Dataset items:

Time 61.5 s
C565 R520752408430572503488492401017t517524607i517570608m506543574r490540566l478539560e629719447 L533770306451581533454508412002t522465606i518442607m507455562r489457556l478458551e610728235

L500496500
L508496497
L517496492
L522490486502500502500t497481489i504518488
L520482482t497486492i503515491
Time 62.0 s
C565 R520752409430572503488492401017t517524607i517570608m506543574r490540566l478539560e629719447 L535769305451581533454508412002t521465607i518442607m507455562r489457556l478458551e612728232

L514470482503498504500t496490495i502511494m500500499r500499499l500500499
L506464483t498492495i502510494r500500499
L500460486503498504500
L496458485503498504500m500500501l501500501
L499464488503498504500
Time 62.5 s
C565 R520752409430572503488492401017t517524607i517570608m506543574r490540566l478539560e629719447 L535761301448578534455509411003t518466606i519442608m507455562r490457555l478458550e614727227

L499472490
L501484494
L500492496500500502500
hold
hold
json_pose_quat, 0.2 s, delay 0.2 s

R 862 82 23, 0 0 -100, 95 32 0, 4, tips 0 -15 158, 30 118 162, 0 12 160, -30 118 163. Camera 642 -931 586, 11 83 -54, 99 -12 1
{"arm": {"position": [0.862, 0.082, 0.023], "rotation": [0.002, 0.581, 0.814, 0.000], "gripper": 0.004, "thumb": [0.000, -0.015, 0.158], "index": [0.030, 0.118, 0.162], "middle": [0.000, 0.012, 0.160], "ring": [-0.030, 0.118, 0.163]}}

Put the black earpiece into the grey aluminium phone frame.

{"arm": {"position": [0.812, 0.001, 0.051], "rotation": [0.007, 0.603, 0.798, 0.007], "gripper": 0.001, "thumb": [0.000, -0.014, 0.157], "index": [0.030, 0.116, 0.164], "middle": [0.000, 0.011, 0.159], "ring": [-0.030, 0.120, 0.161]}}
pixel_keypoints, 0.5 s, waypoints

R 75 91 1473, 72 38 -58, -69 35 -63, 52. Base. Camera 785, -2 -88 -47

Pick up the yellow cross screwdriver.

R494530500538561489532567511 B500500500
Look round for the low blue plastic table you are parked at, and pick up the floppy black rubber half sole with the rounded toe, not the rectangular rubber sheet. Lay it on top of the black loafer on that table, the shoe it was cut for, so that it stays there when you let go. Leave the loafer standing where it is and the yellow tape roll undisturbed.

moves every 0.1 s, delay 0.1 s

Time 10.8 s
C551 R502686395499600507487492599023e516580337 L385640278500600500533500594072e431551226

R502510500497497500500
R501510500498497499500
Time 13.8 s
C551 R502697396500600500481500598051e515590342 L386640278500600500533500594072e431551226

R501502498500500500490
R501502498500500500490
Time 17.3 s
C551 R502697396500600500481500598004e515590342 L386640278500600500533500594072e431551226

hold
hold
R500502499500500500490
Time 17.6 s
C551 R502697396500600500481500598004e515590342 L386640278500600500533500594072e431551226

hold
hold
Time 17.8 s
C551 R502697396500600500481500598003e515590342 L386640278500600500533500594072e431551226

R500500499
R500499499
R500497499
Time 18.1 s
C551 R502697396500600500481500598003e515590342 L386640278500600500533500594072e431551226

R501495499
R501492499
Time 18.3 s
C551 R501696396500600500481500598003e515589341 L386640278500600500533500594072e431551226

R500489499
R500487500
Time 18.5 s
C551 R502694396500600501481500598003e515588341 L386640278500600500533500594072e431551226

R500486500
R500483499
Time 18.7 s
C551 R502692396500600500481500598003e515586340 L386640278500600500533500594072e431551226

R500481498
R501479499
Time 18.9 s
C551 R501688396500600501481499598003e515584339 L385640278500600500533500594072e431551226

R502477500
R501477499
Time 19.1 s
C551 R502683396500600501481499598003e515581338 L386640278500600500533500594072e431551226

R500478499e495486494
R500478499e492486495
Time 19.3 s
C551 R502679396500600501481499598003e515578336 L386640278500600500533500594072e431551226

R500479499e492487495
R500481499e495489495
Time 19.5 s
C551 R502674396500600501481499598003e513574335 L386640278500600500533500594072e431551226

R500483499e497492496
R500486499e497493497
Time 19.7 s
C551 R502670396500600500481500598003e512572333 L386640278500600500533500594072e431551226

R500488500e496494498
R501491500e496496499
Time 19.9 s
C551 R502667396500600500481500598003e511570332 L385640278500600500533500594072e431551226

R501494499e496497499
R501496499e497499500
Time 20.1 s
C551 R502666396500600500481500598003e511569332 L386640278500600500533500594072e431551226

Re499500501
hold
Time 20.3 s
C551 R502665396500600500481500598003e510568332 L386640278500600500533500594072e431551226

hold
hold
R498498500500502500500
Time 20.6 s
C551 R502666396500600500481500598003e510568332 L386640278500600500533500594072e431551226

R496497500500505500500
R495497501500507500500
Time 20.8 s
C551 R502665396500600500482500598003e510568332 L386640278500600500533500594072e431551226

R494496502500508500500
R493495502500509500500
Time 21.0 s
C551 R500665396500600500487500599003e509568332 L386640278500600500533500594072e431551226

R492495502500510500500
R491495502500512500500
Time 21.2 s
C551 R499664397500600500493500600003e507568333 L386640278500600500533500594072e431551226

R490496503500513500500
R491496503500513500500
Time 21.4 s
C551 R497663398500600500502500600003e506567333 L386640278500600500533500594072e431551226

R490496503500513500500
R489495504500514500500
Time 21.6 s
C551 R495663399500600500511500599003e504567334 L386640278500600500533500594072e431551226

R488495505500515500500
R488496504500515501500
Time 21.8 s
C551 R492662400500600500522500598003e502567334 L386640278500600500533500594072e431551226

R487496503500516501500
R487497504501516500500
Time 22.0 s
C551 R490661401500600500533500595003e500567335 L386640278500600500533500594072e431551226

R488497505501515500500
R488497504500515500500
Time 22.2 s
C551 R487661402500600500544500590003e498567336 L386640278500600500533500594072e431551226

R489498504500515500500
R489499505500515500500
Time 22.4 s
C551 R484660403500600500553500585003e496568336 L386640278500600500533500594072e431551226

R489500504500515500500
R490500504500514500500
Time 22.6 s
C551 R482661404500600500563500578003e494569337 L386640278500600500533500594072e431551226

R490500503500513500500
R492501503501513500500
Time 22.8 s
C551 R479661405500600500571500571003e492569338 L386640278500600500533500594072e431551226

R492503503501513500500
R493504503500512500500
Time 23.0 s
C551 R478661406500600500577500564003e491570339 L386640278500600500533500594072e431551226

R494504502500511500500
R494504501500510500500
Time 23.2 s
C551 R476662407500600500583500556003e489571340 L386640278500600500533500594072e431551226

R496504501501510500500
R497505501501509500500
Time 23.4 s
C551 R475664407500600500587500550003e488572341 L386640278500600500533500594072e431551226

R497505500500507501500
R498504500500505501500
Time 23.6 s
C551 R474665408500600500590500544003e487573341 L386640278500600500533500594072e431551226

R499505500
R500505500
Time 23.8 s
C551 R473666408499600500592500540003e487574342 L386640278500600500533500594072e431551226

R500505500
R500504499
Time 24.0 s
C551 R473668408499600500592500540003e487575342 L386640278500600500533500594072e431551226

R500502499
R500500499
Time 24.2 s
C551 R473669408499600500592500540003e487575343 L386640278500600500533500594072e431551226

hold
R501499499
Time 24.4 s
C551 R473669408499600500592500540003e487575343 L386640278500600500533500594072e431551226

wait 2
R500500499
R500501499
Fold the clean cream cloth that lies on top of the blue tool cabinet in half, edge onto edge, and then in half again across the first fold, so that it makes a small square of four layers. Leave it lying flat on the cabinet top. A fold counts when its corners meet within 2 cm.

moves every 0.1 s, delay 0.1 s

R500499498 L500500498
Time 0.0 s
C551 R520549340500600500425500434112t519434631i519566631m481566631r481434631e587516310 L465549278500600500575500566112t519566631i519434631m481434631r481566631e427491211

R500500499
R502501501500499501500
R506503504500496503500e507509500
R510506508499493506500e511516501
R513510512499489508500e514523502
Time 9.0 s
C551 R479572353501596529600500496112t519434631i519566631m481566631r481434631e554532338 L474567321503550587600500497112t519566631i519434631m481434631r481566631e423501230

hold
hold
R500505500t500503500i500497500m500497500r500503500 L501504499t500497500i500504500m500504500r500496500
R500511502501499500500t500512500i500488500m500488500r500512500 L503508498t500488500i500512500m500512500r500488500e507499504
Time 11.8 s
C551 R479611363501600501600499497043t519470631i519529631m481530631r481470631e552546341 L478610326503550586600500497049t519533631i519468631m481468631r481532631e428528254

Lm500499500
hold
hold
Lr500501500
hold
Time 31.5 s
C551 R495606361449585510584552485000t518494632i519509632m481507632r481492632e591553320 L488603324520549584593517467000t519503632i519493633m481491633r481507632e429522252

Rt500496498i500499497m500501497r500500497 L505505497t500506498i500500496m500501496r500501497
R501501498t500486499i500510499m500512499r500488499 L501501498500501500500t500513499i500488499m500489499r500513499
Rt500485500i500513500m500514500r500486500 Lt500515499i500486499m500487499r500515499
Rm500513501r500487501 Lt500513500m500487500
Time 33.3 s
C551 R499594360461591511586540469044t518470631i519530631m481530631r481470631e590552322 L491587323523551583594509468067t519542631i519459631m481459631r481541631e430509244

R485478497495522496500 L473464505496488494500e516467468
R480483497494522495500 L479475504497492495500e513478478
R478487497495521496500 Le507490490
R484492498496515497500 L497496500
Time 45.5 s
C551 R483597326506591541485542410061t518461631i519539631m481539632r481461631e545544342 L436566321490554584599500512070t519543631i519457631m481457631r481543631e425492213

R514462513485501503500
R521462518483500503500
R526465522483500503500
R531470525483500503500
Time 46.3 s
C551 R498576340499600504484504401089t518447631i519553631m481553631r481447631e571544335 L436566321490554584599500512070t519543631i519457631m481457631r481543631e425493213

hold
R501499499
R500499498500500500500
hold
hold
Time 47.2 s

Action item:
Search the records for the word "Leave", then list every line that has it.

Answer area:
Look round for the low blue plastic table you are parked at, and pick up the floppy black rubber half sole with the rounded toe, not the rectangular rubber sheet. Lay it on top of the black loafer on that table, the shoe it was cut for, so that it stays there when you let go. Leave the loafer standing where it is and the yellow tape roll undisturbed.
Fold the clean cream cloth that lies on top of the blue tool cabinet in half, edge onto edge, and then in half again across the first fold, so that it makes a small square of four layers. Leave it lying flat on the cabinet top. A fold counts when its corners meet within 2 cm.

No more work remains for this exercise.